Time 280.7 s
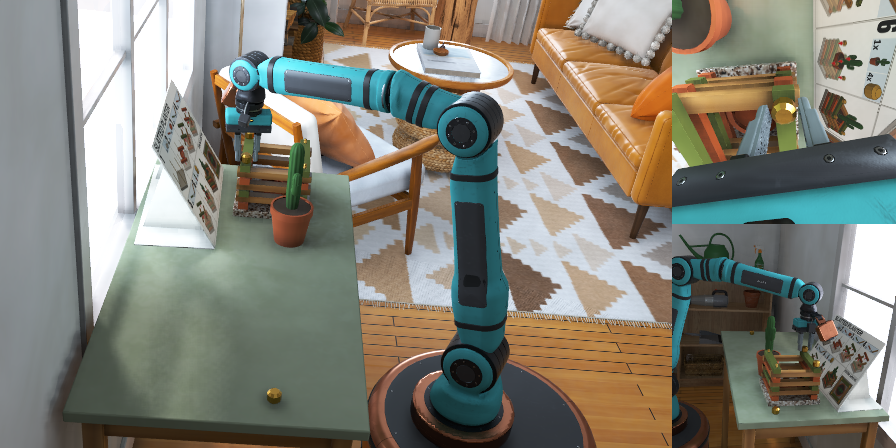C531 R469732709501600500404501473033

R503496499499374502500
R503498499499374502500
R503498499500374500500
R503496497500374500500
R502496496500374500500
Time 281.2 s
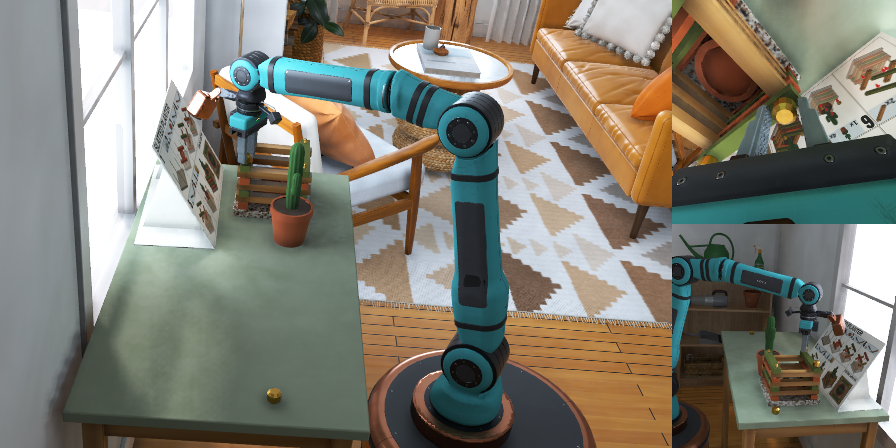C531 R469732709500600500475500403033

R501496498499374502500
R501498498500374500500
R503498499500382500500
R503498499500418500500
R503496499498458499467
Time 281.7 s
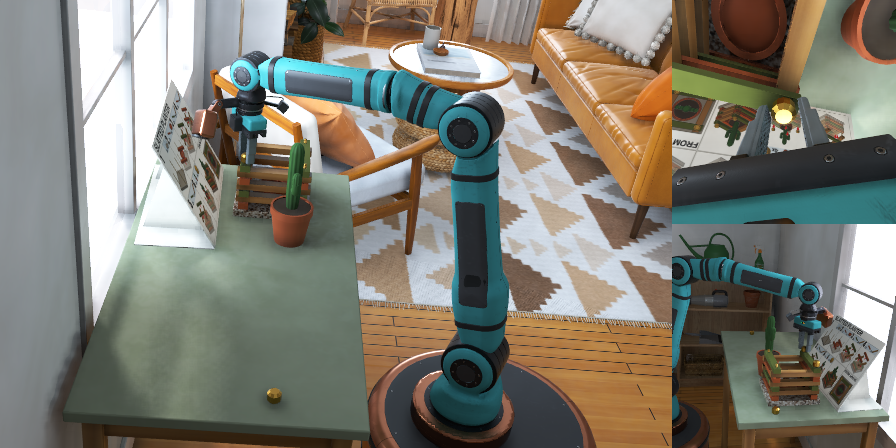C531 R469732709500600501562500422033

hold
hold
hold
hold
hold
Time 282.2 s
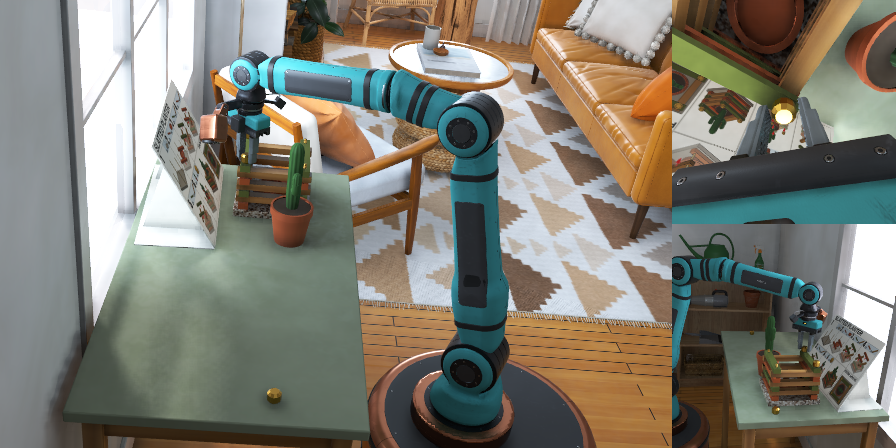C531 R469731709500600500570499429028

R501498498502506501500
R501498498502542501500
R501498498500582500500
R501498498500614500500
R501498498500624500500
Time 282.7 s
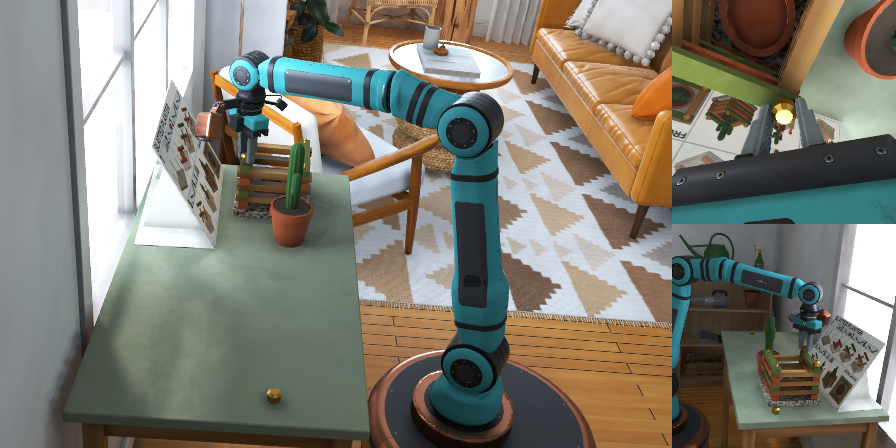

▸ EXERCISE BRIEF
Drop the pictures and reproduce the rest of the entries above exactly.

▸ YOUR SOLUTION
Time 280.7 s
C531 R469732709501600500404501473033

R503496499499374502500
R503498499499374502500
R503498499500374500500
R503496497500374500500
R502496496500374500500
Time 281.2 s
C531 R469732709500600500475500403033

R501496498499374502500
R501498498500374500500
R503498499500382500500
R503498499500418500500
R503496499498458499467
Time 281.7 s
C531 R469732709500600501562500422033

hold
hold
hold
hold
hold
Time 282.2 s
C531 R469731709500600500570499429028

R501498498502506501500
R501498498502542501500
R501498498500582500500
R501498498500614500500
R501498498500624500500
Time 282.7 s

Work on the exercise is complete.